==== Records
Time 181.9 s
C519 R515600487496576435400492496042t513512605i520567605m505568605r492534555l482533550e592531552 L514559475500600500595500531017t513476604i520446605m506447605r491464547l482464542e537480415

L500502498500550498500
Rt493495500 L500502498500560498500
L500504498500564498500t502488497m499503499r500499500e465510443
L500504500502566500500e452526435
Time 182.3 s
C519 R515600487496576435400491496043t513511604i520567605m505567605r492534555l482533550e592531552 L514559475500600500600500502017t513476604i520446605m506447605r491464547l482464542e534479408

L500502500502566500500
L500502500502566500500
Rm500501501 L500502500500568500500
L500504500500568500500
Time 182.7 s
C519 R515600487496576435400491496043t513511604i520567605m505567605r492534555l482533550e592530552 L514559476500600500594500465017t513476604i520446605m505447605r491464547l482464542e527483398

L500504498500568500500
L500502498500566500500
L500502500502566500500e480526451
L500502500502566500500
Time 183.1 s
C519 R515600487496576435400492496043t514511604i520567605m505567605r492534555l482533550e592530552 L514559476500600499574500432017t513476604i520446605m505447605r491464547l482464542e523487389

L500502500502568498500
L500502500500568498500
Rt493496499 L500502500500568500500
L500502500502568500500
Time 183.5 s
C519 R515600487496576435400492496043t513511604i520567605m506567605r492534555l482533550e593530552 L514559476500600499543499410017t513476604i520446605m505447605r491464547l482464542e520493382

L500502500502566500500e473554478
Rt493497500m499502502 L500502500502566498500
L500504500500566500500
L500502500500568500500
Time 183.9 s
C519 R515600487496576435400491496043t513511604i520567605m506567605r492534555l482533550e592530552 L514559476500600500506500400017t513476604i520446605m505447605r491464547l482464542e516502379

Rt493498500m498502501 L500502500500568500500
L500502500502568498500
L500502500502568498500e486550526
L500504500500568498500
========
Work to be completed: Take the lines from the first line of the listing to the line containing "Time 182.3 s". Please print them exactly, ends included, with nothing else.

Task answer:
Time 181.9 s
C519 R515600487496576435400492496042t513512605i520567605m505568605r492534555l482533550e592531552 L514559475500600500595500531017t513476604i520446605m506447605r491464547l482464542e537480415

L500502498500550498500
Rt493495500 L500502498500560498500
L500504498500564498500t502488497m499503499r500499500e465510443
L500504500502566500500e452526435
Time 182.3 s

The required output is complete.